The Case for Development

Proposals to develop Kingsland date back to the 1860s. By all accounts the issue was as controversial then as any contemporary proposals for a housing development. The Victorian middle class was burgeoning everywhere. In Shrewsbury, the suggestions for developing a place such as Kingsland reflected both need and opportunity. At least half of the Corporation were keen to increase the income the Town received from its property holdings.

The Corporation were also aware that a new bridge and improved access into the Town were badly needed, as was a new and direct access to two of its suburbs. The English and Welsh bridges were liable to severe flooding, and a new bridge would provide a welcome alternative to the ferry. Indeed, the first proposals to build a bridge across the Severn go back to 1826. The new service roads proposed would replace the steep, rutted and badly drained lanes and paths across Kingsland and improve access to Belle Vue and the Cemetery.

At a Council meeting in 186318, it was proposed that plans should be drawn up to develop Kingsland to include the construction of a new bridge. Mr Chandler (speaking for those on the Council who were advocating the development) said that there has been no significant improvements in the Town for at least ten years. He argued that many families were discouraged from sending their sons to Shrewsbury for lack of accommodation. Indeed, the most recent buildings erected by the local architect Mr Pountney Smith had been let before the first floors had been finished. (These buildings were not specified, but were possibly those in the Mount and/or Bellevue). It could also have been pointed out to those reluctant for change in the Town, that areas such as the Column and the Mount had already accepted new development.

On that occasion in 1863, the proposal for developing Kingsland was narrowly defeated by 17 votes to 15. The main objection was that the disposal of Kingsland would deprive Freemen of an important historical right, and deprive the Townsfolk of a recreational facility. The main obstacle to the building of houses on the main part of the Corporation land or Common was its use for the Shrewsbury Show which had been held on Kingsland since the 16th Century.

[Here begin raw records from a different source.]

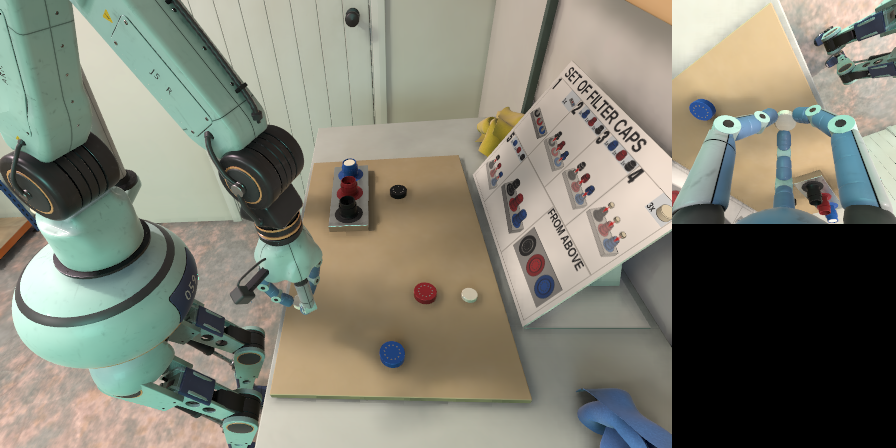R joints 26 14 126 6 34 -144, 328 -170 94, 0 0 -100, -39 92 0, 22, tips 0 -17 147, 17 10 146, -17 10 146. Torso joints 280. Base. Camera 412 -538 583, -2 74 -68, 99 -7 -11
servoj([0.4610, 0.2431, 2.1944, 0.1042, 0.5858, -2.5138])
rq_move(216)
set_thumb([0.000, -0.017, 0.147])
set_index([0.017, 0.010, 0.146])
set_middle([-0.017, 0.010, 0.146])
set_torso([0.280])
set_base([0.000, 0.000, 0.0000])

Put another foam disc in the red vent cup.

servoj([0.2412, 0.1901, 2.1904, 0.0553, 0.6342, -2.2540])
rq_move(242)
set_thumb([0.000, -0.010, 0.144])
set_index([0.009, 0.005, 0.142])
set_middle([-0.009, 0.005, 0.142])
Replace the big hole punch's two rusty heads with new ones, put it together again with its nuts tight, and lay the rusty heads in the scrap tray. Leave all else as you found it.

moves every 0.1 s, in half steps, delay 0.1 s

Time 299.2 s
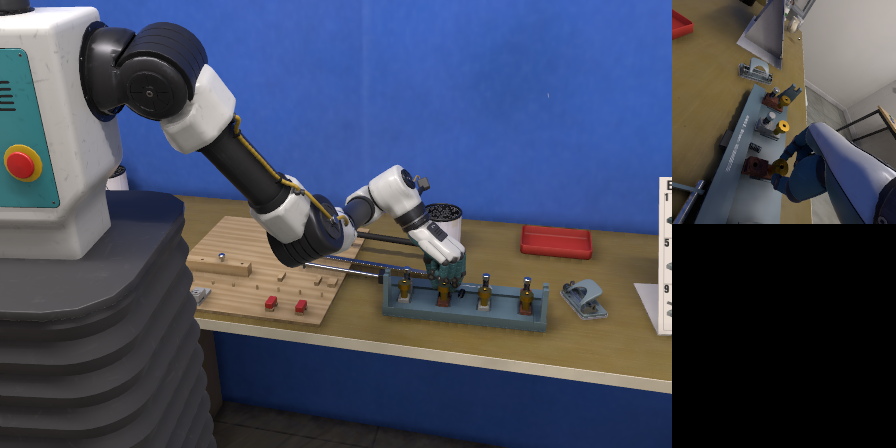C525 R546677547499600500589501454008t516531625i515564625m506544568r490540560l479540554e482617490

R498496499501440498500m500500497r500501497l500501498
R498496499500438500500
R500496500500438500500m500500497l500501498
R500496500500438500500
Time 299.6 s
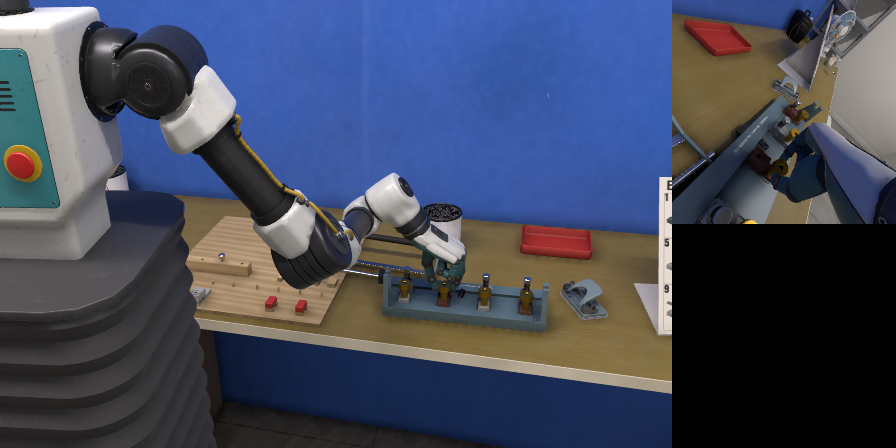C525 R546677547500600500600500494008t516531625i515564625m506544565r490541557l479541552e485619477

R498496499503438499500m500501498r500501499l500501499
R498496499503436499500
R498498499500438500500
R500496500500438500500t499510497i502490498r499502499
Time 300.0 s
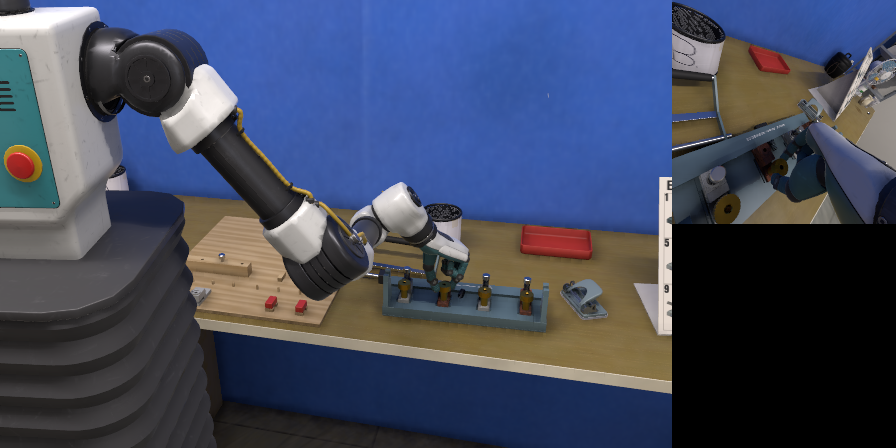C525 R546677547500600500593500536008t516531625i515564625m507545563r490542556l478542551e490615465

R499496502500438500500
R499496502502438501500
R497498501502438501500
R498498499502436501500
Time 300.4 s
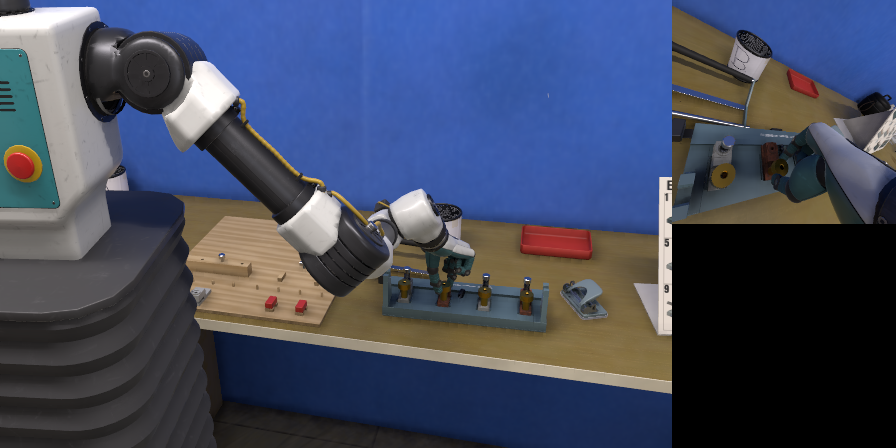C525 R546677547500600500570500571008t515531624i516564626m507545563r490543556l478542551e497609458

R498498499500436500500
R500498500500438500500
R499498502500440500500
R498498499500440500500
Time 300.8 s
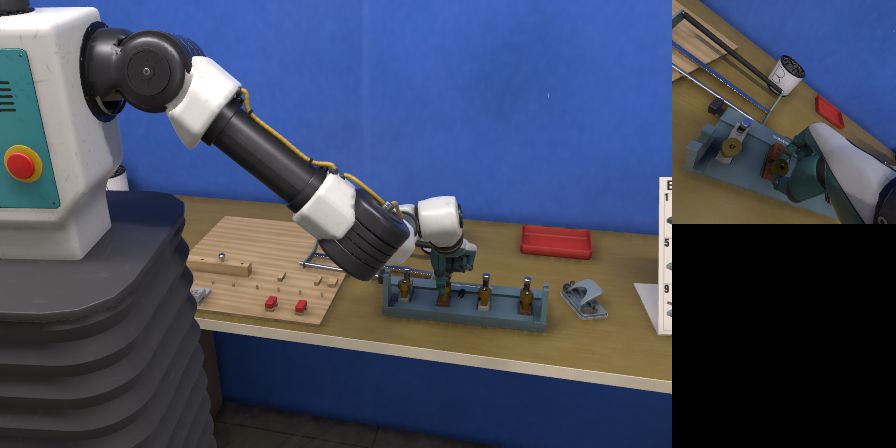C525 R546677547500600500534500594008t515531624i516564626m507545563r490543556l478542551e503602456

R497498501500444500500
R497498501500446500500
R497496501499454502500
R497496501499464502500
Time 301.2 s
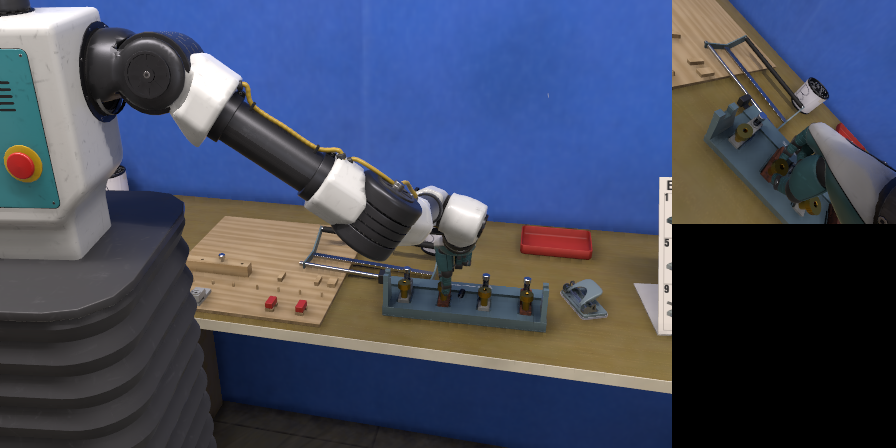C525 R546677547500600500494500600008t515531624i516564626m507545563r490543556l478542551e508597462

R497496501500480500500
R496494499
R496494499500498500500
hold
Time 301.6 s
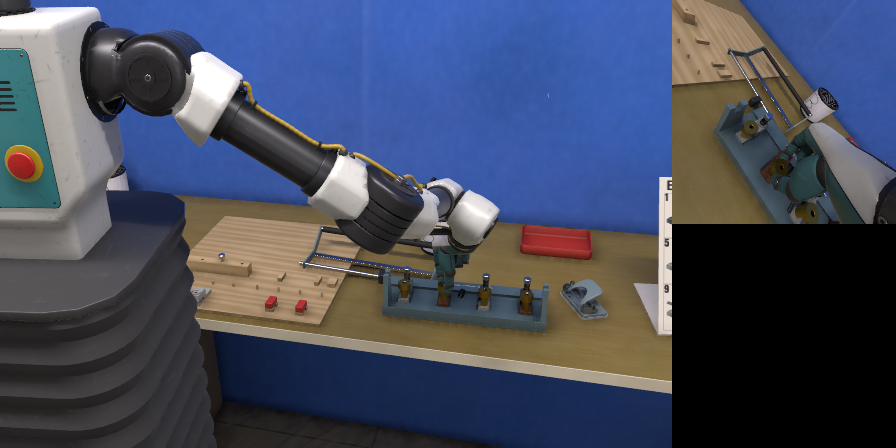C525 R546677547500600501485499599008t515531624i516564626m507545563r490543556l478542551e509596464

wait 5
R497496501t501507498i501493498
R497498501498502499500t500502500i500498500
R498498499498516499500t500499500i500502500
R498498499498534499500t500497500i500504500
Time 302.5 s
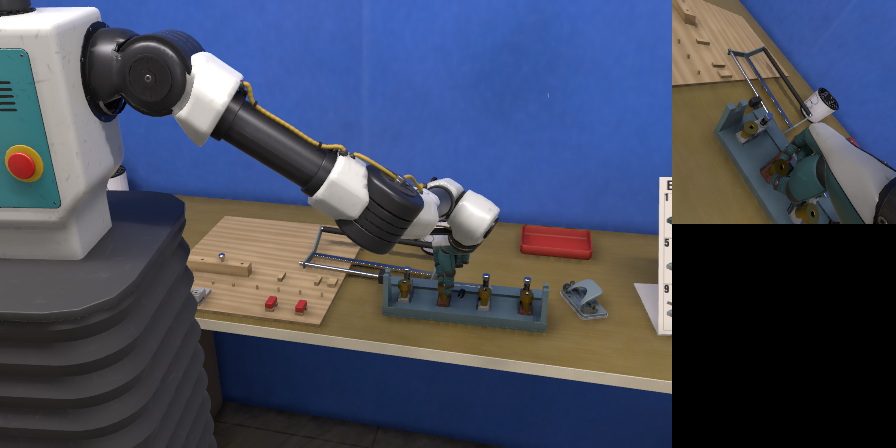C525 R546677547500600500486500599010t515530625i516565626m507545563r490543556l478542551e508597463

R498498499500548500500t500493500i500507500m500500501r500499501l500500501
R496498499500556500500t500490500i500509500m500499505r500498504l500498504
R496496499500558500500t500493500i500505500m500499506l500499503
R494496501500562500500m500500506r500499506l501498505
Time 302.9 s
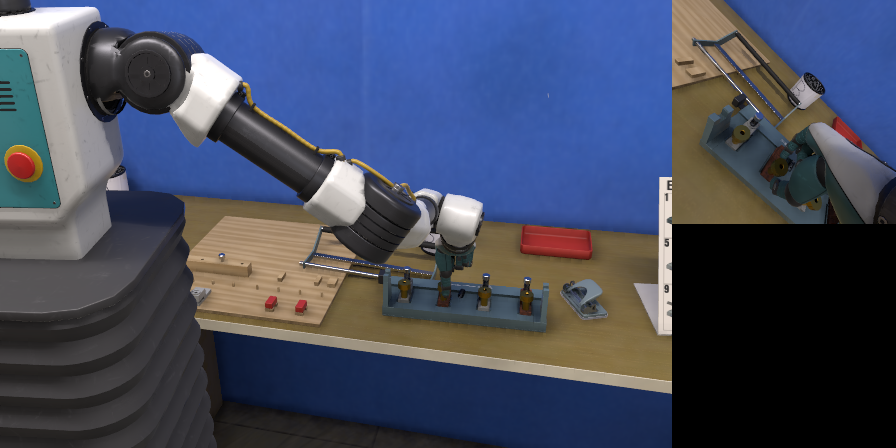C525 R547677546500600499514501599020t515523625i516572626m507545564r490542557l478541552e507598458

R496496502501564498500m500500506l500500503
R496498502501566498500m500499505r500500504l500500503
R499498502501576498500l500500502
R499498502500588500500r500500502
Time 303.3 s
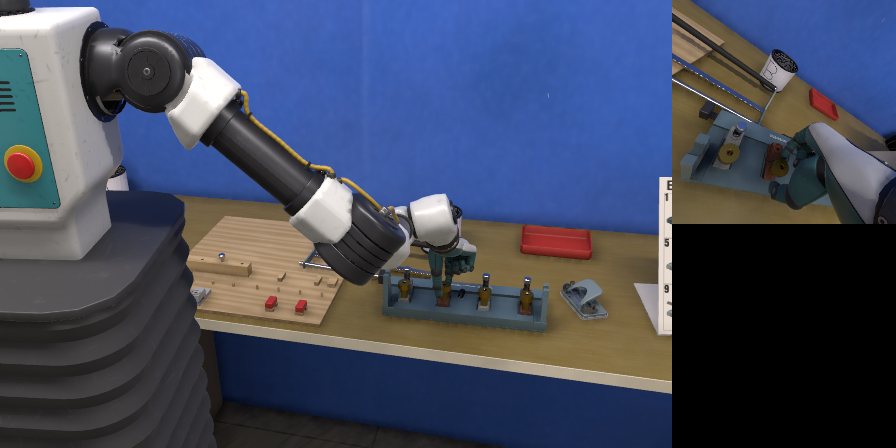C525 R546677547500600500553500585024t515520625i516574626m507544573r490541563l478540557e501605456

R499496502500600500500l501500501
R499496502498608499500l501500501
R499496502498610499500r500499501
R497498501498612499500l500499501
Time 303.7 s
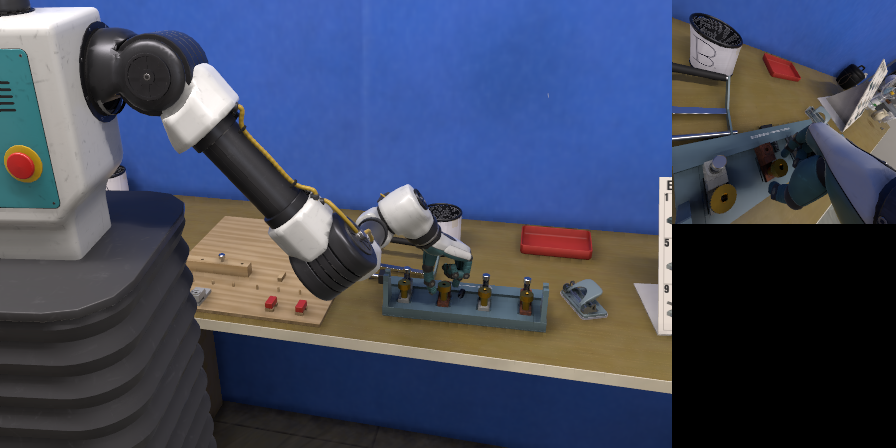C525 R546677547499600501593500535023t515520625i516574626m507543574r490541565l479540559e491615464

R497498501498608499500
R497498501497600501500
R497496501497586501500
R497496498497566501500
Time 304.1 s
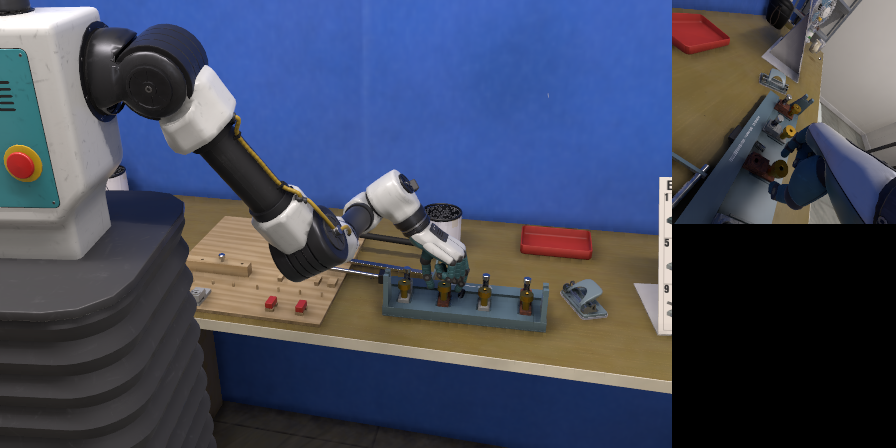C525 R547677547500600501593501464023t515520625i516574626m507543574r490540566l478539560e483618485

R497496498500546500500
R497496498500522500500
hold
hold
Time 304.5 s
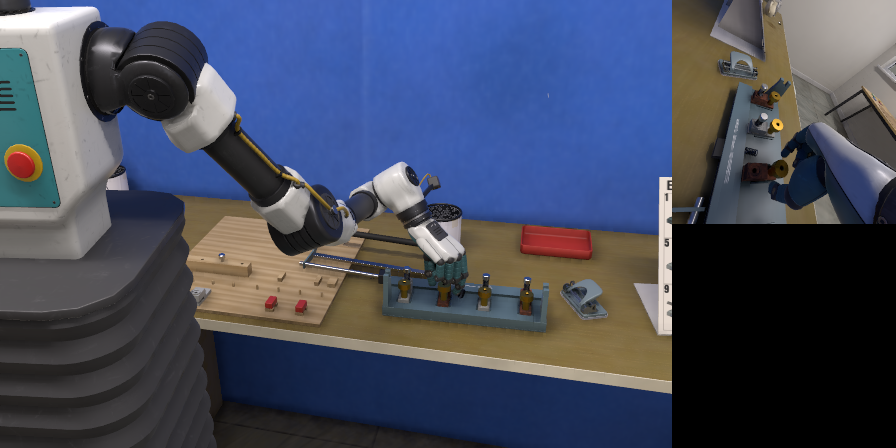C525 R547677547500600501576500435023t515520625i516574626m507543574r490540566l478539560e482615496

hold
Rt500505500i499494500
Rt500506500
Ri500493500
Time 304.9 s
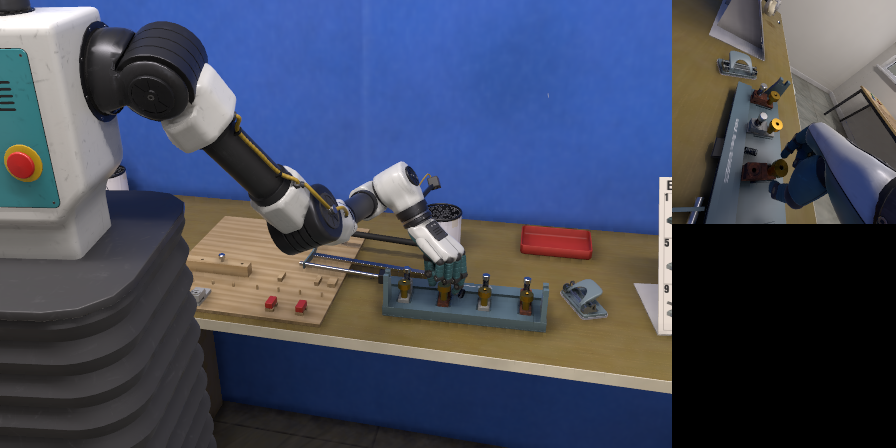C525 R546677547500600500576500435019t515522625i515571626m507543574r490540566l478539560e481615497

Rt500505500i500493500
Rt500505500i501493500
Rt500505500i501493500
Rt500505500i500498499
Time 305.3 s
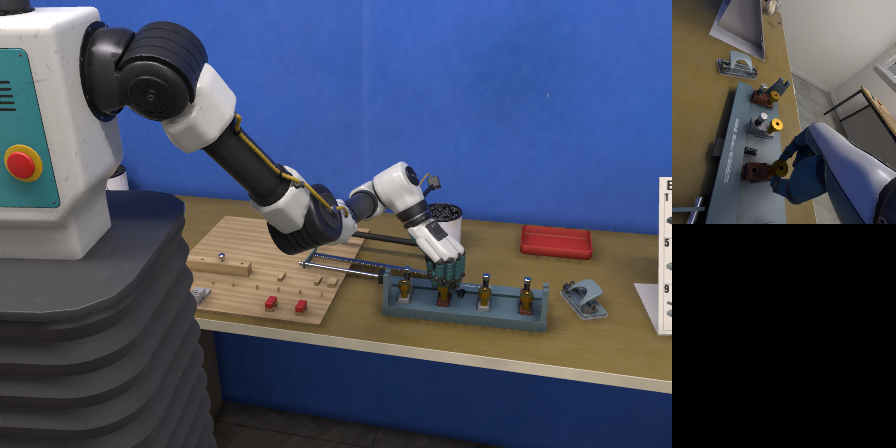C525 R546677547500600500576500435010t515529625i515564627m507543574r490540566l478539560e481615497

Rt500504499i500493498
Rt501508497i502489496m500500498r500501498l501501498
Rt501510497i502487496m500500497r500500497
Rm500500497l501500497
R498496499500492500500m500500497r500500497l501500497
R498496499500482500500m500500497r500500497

The Shrewsbury Show had its origins in the pre-Reformation Festival of Corpus Christi, held originally on the Thursday after Whit Sunday (and later on the Monday). On this day all the religious and secular branches of Shrewsbury society paraded to church and to prayer, after which there was much celebrating and feasting. In Elizabethan times, on the second Monday after Whitsun, the Corporation allowed the trade Guilds of Shrewsbury to process to Kingsland where they were allowed to erect Arbours (at that time prefabricated buildings) in which to provide hospitality and entertainment to the Mayor and Corporation.

The Show probably had its heyday during the days of the Restoration, with difficult times during the Napoleonic wars. However, the Show still went on even after 1835 when the Municipal Corporations Act deprived the Guilds of their legal status. Indeed in the final years of the Show from 1850, the railways and cheap trips allowed vast crowds to attend. Thus, in 1853, more than 32,000 people came by train to Shrewsbury for the Show. In 1878, the Chief Constable (cited in Kenyon) noted “The Show is largely attended by the lower social orders from all parts of the County and from adjoining Counties”. Though he had no doubt that there was a great deal of hard drinking, but he concluded that a case had not been made for abolition of the Show on grounds of disorder and immorality. However, in the face of pressure from the Corporation, the Chairman of the Quarter sessions, the Clergy and the Masters of Shrewsbury School the decision to seek abolition was made. The prime justification for this was to suit the School and facilitate development of the land! Public objections may have been disarmed by the contingent profits and by the Shrewsbury Flower Show and the West Midlands Show. Both Shows had started in 1875 and would have provided an alternative diversion for serious and responsible members of the public. Finally, on 6th March 1878, the Home Secretary (Richard Cross), using his powers under the Fairs Act of 1871, closed the Shrewsbury Show in response to a petition from the Corporation. This finally allowed the development of Kingsland.